“Sejak
balita, anak-anak perempuan telah diberi pelajaran menari dan menyanyi. Seiring
dengan bertambahnya usia, mereka juga wajib mempelajari bela diri. Ada juga
pelajaran kesenian tradisional. Dan tepat pada usia lima belas tahun, kami
diikutsertakan dalam audisi putri persembahan. Tahap selanjutnya adalah
karantina di lingkungan istana untuk menyesuaikan diri dengan lingkungan yang
baru nantinya. Menjelang keberangkatan, entah untuk persembahan raja siapa dari
negara mana, kami kembali dibekali dengan budaya dan bahasa tempat yang akan
menjadi tujuan kami nanti.”
“Benarkah begitu sayang? Kukira
hanya cukup kirim sembarang wanita.” ucap baginda.
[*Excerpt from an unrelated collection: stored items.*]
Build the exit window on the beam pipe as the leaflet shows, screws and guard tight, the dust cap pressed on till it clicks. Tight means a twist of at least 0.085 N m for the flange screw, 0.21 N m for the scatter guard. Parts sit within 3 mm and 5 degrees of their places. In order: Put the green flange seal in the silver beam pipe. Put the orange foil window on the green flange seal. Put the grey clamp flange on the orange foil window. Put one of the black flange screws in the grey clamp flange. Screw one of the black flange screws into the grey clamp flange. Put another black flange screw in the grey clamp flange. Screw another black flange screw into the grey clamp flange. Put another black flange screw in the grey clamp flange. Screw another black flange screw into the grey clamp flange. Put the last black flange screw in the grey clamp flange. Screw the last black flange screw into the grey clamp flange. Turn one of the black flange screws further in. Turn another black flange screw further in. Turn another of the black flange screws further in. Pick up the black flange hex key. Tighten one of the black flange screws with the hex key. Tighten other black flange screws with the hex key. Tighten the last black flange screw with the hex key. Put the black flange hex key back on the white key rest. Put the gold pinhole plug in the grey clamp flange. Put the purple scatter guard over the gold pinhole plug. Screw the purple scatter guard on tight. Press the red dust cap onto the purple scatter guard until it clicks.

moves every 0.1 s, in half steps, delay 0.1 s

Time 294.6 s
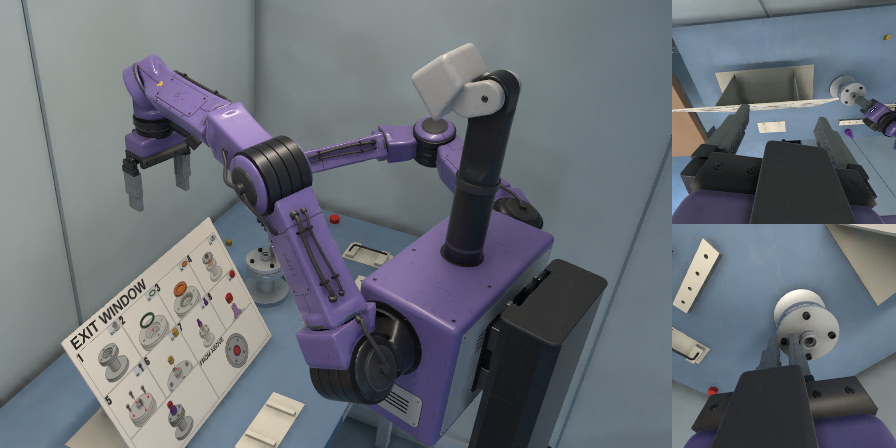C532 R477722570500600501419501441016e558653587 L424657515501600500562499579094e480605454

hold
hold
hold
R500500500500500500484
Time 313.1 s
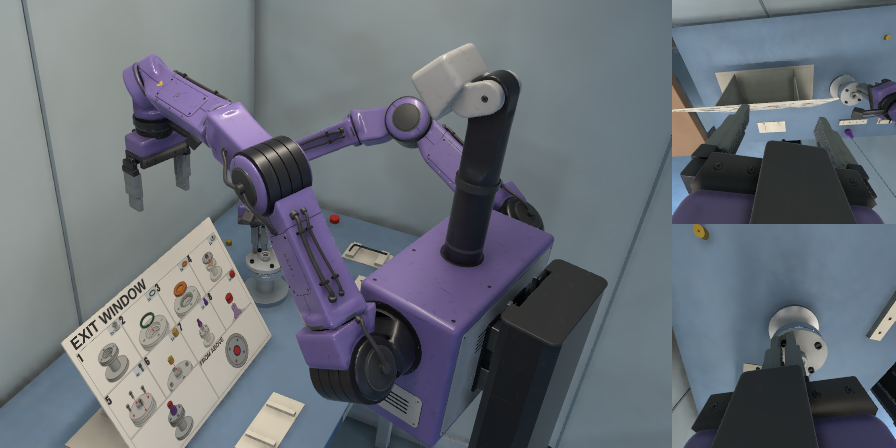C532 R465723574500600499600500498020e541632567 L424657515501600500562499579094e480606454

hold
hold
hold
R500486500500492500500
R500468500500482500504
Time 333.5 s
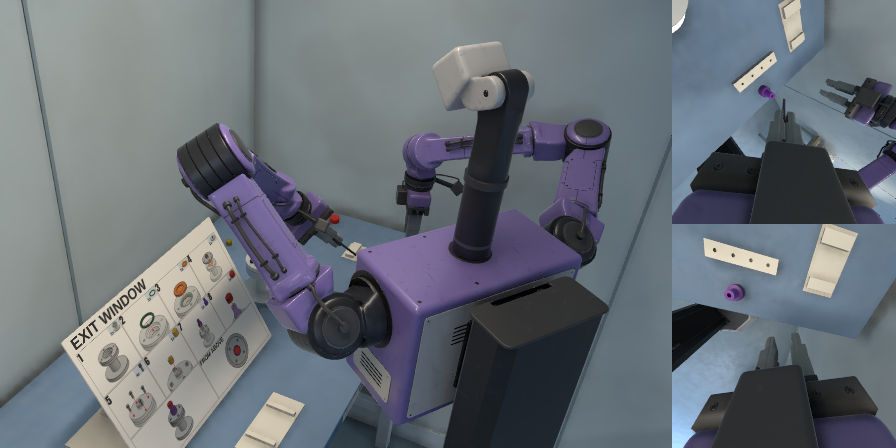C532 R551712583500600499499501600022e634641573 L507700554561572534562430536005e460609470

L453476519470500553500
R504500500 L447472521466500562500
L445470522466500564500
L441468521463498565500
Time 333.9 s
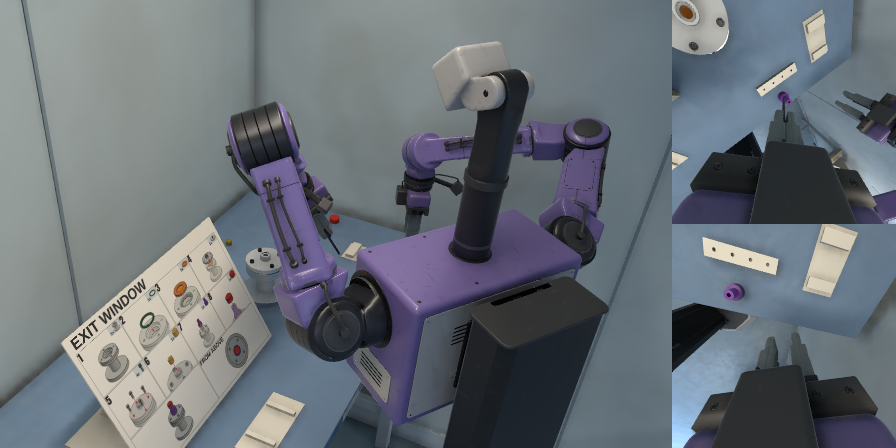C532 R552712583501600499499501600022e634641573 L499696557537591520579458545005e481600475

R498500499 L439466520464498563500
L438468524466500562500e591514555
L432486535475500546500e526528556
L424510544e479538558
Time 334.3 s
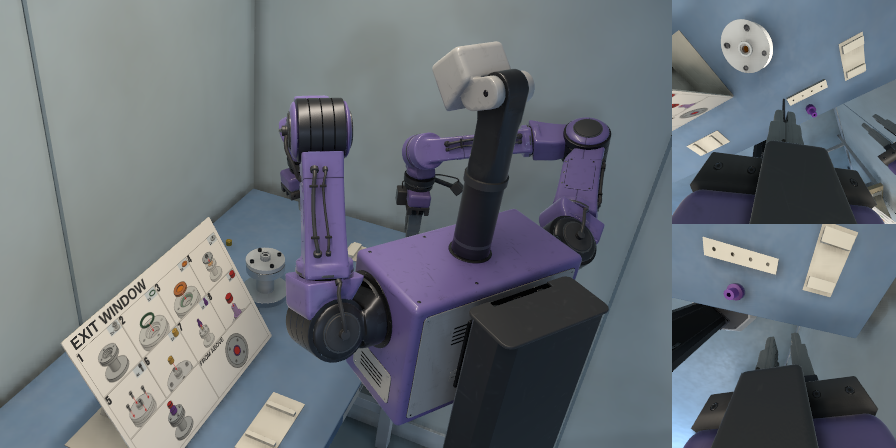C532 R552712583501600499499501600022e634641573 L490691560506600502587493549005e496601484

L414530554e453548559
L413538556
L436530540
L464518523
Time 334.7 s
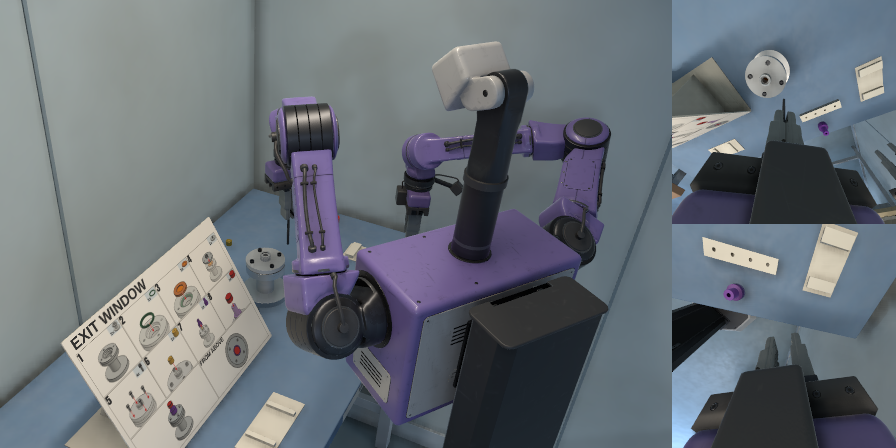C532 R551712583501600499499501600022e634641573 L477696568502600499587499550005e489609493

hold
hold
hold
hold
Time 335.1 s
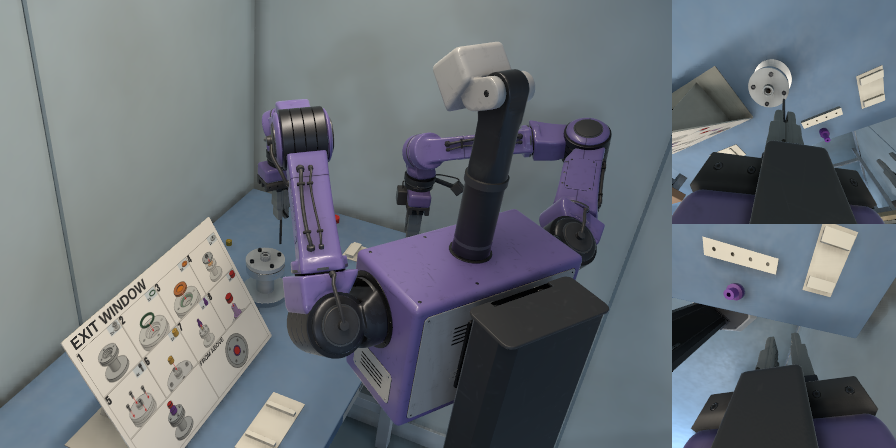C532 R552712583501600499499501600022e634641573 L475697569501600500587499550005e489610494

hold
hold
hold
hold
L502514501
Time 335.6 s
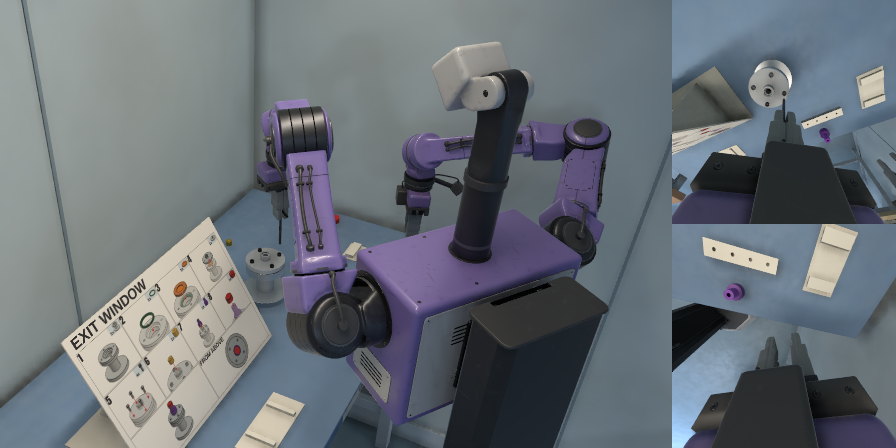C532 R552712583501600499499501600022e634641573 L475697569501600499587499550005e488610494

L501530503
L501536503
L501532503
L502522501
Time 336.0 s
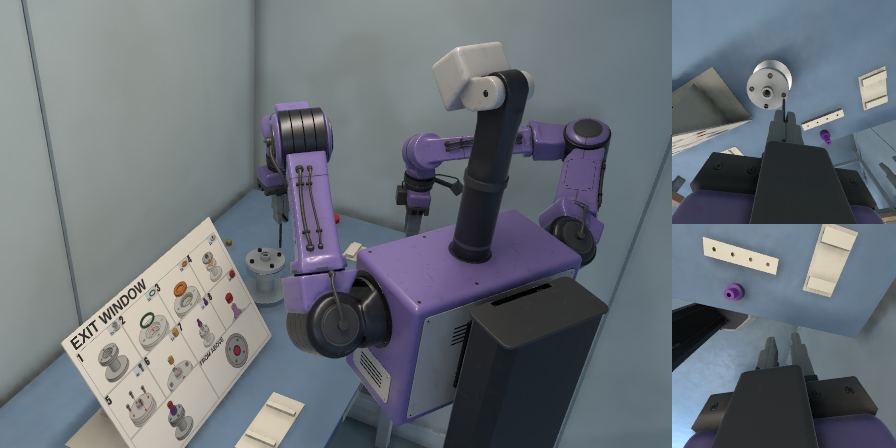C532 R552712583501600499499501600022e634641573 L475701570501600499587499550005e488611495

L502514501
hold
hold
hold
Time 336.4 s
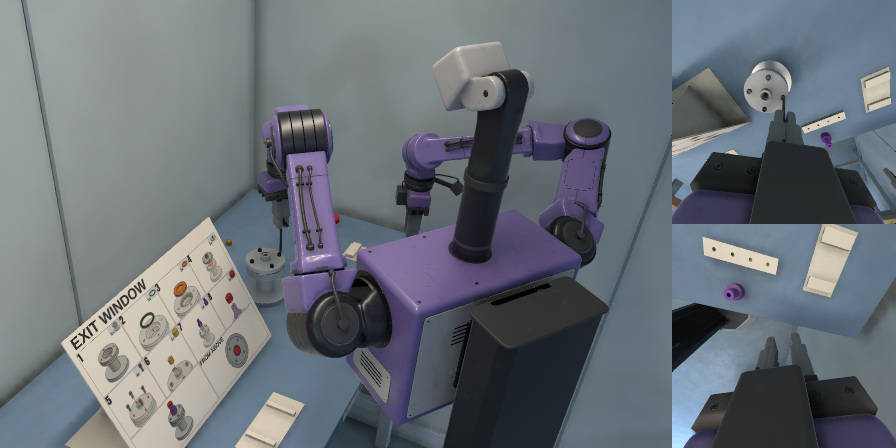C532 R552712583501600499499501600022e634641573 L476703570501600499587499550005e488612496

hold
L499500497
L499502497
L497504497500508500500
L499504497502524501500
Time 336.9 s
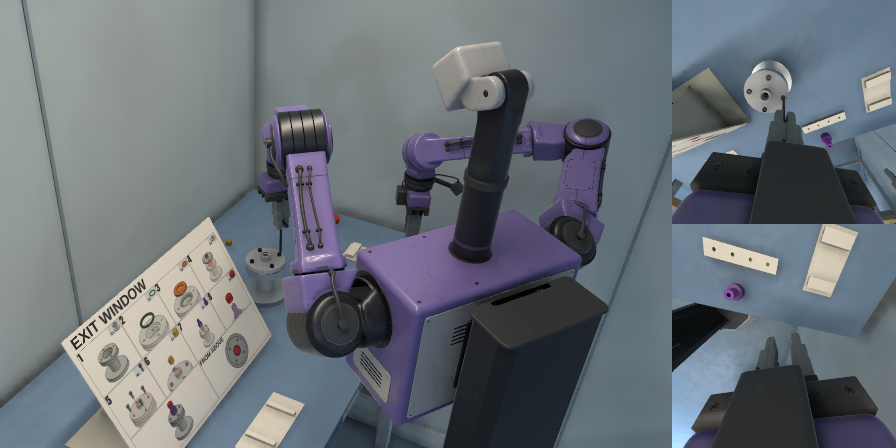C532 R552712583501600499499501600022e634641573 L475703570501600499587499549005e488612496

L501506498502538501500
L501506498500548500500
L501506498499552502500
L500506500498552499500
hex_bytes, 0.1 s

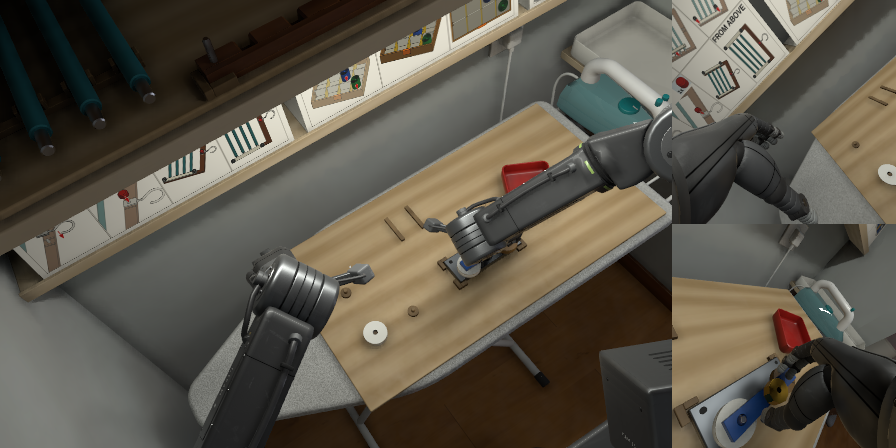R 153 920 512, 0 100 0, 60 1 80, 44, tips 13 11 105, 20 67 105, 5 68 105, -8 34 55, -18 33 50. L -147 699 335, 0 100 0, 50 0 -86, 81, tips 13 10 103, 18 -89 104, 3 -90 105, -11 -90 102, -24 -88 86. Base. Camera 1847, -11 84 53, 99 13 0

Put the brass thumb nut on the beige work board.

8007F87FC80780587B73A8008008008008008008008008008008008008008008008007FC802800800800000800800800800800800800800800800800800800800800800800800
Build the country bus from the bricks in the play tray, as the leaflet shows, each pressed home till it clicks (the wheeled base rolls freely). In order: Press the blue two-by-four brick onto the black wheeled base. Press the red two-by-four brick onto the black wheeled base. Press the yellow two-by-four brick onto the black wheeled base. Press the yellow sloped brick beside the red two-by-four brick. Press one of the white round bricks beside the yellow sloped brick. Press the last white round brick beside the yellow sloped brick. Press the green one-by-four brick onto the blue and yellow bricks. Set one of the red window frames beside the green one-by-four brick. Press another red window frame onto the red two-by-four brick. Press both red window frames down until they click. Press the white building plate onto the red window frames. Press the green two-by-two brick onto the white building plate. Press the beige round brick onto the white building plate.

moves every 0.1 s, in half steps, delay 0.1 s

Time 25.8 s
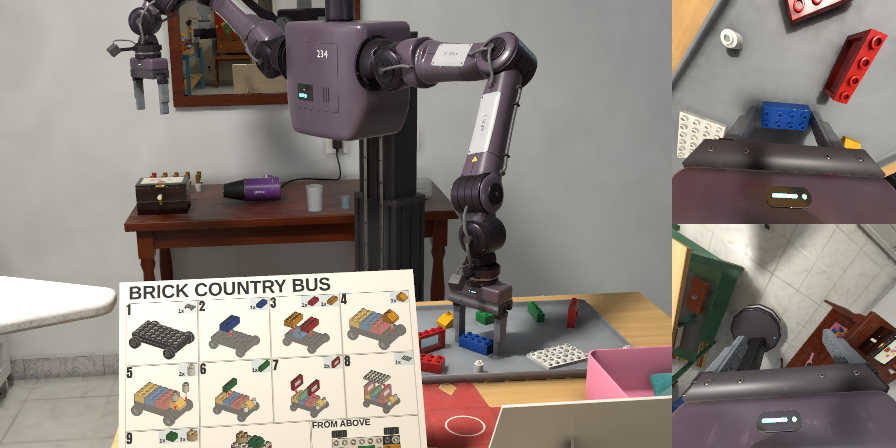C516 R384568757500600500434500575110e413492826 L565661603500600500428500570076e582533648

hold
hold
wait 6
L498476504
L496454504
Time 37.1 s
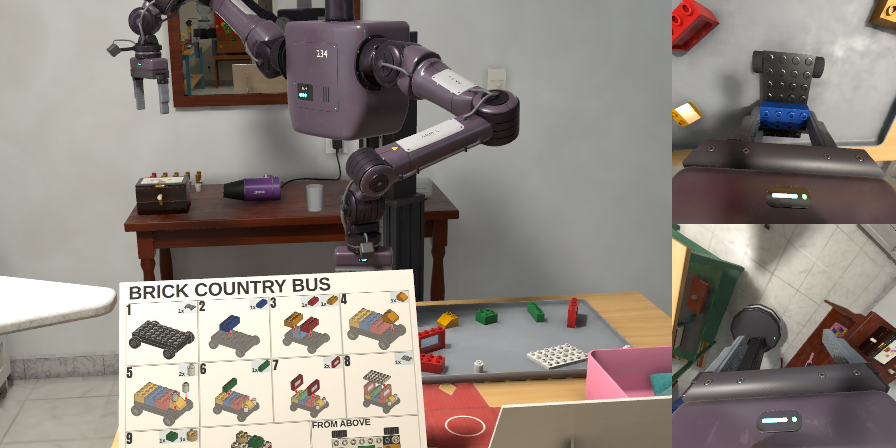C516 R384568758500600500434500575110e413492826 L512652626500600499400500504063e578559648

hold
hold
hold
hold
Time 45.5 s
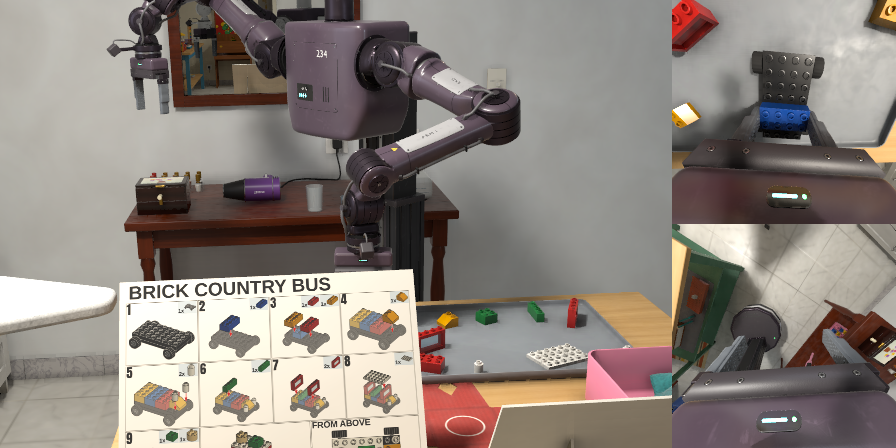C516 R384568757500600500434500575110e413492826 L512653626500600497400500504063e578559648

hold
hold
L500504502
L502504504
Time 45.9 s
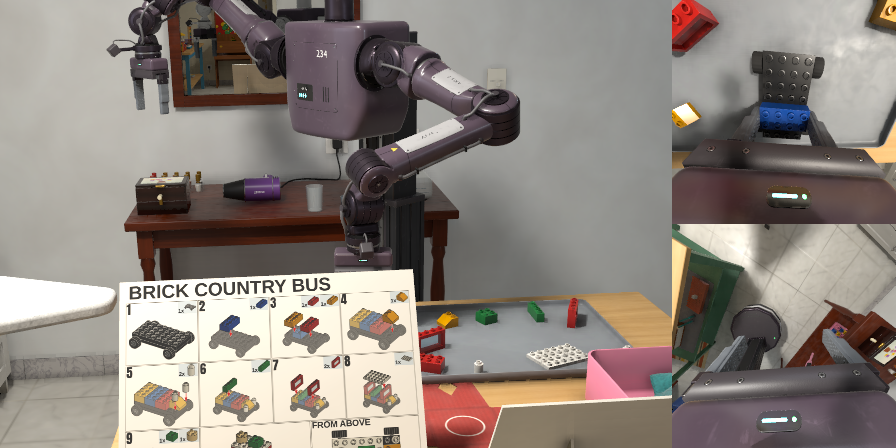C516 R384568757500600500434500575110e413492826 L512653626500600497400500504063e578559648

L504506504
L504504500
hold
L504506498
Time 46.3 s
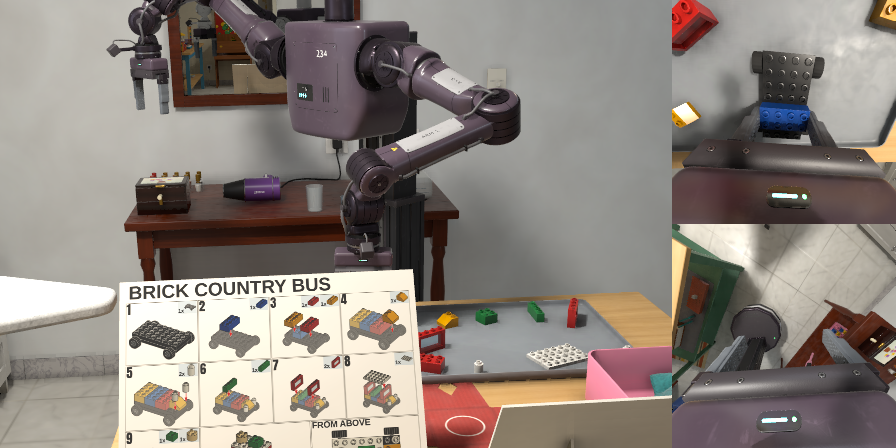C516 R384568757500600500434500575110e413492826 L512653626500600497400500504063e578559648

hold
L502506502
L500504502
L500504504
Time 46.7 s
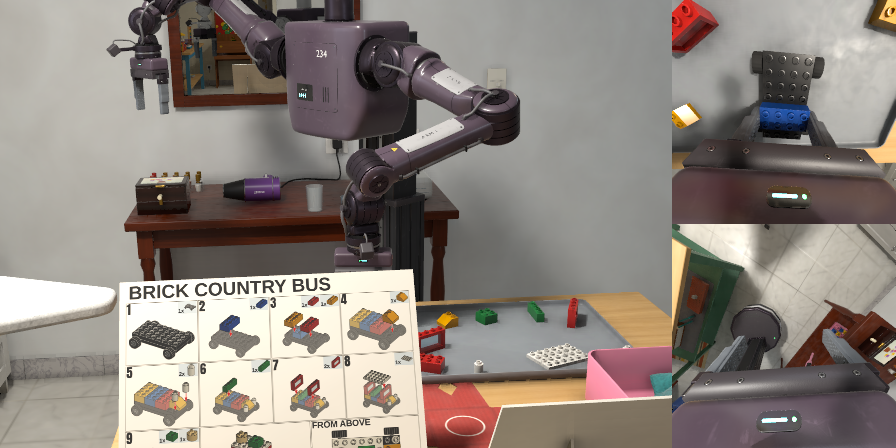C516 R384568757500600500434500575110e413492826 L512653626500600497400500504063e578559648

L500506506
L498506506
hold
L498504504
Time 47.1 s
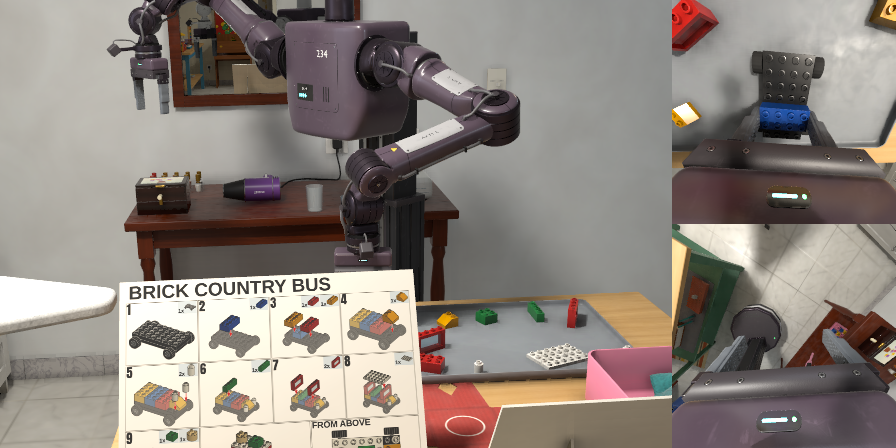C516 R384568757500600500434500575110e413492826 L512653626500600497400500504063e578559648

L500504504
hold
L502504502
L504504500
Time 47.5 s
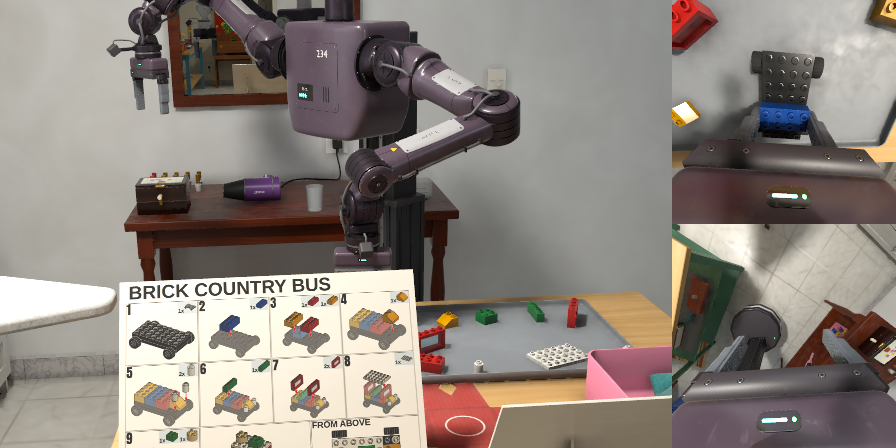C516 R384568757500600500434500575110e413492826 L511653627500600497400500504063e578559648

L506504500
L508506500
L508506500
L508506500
“Tentu saja tidak, Yang Mulia.
Contohnya seperti hamba. Saya sudah dipersiapkan sebegitu rupa. Jadi saat tiba
di Majapahit, saya sudah bisa bahasa masyarakat setempat. Saya juga memahami
budaya Majapahit. Pun menguasai Mantra Sakti Sukma. Jadi ketika kita dilepas
oleh Raja Melayu, kami siap dari ujung rambut sampai ujung kaki, kami
persembahkan kepada siapa tuan yang kami layani.”
Aku memeluk Ayana erat. Semakin
mencintainya. Karena dia total dalam menjalankan tugasnya. Aku bahagia bersamannya. Dia yang kucinta,
memasrahkan diri menghamba pada sosok yang tak pernah dikenalnya.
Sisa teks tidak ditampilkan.